We don’t treat every AI output as a final verdict. We use a Confidence Score from the Risk Officer to determine the routing. This is our “safety valve”. Again, in orchestrator.py:

confidence = risk_officer_response.get("confidence_score", 0)
if 0.5 <= confidence <= 0.8:
    final_result = "PENDING_HUMAN_REVIEW"
    self.add_log("PENDING", "Risk Officer disagreement triggered human review.")
elif confidence < 0.5:
    final_result = "REJECTED"

By explicitly defining a state that brings a human into the process, we ensure that our staff only spend time on the most ambiguous cases, while the clear-cut requests are handled quickly and automatically.

Transparency
#

Compliance and Regulation demand transparency. We have some code which reads all the LLM output and creates customer communications as well as an audit trail. For our demo, we’ve generated it as a readable Markdown document. Even in this form, it’s a good audit trail for compliance, audit, and regulators.

Final Thoughts
#

Even though this is allegedly an “AI Powered Demo”, a good amount of human thought went into defining its constraints and rules. People familiar with Operations Tech will undoubtedly see echoes of previous work. Here, we defined the ‘hard rules’ and the search strategies, and treat the LLM as a specialized service for specific “fuzzy” tasks in the entire workflow.

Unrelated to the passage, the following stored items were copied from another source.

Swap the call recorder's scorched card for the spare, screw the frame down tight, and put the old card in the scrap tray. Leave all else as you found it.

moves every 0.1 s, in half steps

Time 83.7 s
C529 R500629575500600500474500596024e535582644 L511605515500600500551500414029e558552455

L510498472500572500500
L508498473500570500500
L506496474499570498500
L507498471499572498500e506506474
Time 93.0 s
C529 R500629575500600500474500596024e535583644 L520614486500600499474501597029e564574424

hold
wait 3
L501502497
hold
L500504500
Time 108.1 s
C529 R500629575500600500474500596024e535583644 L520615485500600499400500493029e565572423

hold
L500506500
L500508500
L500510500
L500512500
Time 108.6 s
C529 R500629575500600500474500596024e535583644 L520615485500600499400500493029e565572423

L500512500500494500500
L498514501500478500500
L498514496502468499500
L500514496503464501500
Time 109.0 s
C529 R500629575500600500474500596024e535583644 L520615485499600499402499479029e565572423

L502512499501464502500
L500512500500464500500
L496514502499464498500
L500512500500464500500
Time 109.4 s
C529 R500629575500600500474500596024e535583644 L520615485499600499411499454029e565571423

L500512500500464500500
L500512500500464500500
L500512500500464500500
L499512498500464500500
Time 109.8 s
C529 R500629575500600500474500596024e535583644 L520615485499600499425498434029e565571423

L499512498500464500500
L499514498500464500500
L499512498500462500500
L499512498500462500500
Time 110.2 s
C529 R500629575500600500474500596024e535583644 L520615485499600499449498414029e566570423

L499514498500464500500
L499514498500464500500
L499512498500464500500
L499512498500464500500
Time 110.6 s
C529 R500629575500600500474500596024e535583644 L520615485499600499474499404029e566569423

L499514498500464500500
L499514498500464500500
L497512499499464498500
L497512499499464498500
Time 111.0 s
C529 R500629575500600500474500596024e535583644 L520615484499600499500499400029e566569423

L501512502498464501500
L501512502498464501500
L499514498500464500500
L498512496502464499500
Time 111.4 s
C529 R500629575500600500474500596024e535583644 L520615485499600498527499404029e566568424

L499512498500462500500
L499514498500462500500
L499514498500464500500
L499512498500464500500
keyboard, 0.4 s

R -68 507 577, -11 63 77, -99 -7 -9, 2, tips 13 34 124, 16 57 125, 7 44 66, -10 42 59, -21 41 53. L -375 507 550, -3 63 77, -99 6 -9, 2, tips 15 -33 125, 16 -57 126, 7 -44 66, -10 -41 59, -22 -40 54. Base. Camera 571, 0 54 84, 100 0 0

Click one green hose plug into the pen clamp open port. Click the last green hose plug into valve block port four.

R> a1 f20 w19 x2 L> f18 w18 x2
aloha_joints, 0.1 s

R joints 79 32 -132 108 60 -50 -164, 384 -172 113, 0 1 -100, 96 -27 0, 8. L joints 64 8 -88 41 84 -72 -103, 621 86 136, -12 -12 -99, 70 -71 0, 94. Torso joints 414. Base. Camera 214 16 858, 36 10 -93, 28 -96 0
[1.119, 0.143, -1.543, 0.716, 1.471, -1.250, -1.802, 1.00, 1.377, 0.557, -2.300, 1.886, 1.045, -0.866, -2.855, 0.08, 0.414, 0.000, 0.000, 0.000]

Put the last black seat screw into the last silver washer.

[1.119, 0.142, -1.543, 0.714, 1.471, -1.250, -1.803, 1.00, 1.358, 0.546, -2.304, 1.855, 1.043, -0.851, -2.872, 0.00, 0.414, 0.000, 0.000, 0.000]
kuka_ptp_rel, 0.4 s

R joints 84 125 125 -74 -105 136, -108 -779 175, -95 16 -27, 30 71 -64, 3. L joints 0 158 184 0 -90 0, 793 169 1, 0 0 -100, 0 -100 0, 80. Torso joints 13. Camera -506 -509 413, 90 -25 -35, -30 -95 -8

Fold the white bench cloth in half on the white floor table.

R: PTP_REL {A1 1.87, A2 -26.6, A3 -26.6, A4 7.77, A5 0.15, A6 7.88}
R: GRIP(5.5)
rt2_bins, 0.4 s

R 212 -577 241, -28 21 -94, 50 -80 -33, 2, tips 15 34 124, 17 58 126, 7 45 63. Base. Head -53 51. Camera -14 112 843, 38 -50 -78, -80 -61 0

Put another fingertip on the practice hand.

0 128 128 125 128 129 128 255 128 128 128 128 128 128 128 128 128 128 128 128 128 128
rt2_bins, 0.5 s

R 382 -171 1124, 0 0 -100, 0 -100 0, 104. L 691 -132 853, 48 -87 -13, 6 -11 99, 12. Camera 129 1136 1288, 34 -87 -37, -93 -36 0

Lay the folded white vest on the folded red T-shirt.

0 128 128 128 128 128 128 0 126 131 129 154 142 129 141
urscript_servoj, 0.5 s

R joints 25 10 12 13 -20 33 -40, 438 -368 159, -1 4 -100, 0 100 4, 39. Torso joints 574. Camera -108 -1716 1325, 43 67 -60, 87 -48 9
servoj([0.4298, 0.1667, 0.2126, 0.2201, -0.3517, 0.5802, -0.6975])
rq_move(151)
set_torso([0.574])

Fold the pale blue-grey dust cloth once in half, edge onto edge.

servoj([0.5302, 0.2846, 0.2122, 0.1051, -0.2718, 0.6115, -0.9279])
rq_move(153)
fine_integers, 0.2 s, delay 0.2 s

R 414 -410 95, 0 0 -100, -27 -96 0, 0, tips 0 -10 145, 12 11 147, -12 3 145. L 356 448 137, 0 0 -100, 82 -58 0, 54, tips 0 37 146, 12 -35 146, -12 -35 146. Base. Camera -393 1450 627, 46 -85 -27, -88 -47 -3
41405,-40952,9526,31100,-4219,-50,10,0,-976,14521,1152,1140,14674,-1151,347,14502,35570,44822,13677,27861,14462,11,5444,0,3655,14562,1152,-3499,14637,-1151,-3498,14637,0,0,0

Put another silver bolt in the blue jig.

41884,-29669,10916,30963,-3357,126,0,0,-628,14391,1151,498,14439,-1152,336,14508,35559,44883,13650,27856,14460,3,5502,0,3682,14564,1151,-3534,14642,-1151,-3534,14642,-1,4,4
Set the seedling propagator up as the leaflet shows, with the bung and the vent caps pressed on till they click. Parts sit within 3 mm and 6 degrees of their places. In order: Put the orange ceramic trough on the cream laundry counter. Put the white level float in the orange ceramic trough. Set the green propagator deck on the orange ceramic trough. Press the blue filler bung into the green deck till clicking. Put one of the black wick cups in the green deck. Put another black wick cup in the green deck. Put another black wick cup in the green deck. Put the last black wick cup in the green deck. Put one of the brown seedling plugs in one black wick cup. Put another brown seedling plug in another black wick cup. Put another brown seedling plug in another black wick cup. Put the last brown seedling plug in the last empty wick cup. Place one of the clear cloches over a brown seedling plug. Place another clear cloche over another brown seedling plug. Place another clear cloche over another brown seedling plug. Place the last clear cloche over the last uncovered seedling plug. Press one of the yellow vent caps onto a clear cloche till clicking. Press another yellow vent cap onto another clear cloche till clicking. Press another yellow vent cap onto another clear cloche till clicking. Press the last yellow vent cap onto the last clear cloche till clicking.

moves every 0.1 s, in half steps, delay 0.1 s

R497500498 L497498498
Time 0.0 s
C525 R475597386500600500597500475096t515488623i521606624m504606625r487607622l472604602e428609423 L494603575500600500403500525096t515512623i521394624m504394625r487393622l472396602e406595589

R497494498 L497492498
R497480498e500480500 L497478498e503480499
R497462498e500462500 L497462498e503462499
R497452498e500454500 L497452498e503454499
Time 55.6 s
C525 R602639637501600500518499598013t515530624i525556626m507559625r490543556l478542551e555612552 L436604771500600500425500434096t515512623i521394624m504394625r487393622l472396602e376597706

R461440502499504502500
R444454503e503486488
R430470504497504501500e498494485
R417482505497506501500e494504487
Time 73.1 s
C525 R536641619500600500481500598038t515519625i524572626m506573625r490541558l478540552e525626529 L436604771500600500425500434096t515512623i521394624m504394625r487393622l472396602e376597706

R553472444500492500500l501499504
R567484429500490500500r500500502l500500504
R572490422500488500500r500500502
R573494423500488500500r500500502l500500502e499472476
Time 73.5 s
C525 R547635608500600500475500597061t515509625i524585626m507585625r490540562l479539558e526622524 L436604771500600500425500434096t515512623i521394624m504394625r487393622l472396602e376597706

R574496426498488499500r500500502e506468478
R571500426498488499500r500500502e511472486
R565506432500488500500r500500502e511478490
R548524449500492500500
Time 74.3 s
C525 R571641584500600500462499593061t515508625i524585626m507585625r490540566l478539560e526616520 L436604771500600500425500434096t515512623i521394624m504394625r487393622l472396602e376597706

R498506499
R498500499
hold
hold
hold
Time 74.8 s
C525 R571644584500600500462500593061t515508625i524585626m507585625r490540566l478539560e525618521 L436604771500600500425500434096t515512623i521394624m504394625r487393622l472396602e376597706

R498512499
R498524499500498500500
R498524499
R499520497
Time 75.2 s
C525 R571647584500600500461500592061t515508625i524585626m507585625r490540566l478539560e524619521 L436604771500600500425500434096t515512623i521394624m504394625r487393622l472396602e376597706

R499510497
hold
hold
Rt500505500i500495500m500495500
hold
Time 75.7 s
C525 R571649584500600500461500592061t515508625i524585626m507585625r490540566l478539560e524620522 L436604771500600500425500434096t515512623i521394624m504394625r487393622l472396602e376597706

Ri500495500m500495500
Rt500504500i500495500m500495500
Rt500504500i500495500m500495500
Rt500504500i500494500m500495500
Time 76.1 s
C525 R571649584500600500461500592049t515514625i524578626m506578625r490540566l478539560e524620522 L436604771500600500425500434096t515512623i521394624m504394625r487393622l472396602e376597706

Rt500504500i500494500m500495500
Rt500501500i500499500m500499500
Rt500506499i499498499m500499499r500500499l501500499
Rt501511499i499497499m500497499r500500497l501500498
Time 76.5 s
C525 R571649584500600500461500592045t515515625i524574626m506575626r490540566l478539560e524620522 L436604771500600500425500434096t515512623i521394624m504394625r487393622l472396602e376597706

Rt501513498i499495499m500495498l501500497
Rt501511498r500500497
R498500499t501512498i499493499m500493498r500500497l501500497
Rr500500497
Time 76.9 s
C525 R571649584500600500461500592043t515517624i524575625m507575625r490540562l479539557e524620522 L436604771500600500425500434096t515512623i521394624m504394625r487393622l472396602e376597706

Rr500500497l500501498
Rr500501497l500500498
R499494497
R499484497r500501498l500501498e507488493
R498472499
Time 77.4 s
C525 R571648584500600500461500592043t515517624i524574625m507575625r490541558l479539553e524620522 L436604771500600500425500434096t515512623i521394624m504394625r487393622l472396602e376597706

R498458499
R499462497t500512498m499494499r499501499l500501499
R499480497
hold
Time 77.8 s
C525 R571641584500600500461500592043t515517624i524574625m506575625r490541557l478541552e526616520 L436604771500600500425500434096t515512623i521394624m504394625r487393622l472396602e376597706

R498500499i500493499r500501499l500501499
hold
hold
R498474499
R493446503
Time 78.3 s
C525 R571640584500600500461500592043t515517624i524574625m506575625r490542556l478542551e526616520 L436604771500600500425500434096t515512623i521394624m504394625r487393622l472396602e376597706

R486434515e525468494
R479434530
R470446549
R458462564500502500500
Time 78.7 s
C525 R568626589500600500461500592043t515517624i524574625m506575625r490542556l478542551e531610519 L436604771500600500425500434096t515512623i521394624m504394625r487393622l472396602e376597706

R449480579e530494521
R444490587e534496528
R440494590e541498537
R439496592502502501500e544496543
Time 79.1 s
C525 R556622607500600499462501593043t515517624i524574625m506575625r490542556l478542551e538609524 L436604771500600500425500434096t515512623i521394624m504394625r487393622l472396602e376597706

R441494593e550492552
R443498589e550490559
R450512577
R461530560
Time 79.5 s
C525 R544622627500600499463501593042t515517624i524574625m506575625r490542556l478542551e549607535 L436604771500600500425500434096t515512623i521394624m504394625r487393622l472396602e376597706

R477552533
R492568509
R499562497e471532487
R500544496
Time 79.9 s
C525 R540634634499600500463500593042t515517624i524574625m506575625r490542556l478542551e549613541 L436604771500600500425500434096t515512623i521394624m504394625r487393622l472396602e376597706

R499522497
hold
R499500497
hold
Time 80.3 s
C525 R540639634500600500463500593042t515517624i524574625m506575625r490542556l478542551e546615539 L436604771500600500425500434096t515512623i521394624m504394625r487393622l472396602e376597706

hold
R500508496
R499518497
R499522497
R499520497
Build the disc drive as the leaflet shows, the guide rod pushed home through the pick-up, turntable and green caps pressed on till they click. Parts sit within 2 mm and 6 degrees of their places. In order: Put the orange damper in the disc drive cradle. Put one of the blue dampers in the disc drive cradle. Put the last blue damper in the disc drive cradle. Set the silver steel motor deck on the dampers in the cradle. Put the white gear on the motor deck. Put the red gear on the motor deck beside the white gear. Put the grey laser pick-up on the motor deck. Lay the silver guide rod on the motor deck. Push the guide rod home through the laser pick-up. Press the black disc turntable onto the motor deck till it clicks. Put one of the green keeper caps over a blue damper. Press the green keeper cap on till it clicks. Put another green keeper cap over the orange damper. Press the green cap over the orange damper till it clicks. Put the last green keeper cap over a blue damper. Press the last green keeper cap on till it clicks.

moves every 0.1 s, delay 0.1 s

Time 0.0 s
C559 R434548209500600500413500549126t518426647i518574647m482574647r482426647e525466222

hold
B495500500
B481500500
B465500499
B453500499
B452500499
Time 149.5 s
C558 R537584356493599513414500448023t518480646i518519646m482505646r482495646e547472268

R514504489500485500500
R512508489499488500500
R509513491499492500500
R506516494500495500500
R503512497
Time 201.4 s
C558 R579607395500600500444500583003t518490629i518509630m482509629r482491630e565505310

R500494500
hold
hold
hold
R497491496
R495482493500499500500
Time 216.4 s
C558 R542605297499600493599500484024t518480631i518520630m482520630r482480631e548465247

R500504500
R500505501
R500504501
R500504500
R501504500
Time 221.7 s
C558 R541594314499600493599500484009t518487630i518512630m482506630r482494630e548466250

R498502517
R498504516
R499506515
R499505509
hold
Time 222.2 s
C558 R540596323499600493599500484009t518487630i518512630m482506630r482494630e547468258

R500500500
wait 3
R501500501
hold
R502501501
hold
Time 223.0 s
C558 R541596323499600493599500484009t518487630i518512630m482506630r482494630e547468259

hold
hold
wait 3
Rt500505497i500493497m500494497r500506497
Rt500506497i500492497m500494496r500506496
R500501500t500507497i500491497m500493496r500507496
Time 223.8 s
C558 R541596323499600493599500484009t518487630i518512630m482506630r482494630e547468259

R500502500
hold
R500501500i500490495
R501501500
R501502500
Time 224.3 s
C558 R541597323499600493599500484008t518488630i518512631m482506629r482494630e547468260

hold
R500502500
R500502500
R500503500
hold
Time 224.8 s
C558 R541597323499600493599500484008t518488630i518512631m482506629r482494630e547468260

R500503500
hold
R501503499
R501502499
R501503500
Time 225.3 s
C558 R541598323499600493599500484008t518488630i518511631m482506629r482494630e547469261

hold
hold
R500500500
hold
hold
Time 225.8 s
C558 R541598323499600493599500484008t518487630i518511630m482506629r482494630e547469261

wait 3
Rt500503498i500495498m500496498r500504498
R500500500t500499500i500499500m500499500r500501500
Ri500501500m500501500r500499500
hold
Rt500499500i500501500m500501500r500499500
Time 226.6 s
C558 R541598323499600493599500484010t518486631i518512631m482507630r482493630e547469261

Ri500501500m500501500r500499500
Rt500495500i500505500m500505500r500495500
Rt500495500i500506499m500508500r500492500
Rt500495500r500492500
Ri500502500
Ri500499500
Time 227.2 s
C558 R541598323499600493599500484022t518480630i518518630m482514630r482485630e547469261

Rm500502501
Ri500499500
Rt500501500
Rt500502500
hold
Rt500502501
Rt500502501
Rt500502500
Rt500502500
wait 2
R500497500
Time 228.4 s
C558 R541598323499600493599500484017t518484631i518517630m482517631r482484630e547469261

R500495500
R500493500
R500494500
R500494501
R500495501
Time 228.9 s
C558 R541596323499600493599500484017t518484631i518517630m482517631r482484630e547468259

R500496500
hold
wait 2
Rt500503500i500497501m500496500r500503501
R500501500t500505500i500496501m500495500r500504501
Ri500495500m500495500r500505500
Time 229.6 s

Where possible we used good old Python code, and a State Machine to define workflow structure. LLMs were used in a very specific way to drive understanding — with full knowledge + clear indications that it can fail. How this workflow handles system errors is not covered here, but I’m sure you can imagine the possibilities.

Of course, this system can make mistakes! Traditional ML-based systems make mistakes too, and they’ve been productionized with due governance and oversight. Humans make mistakes too! From an engineering standpoint, ensuring as much determinism as possible + testing and review are key to delivering these systems for real.

If you want to have a play around with the code, it’s at github.com/pdvcs/ai-orchestrator-demo.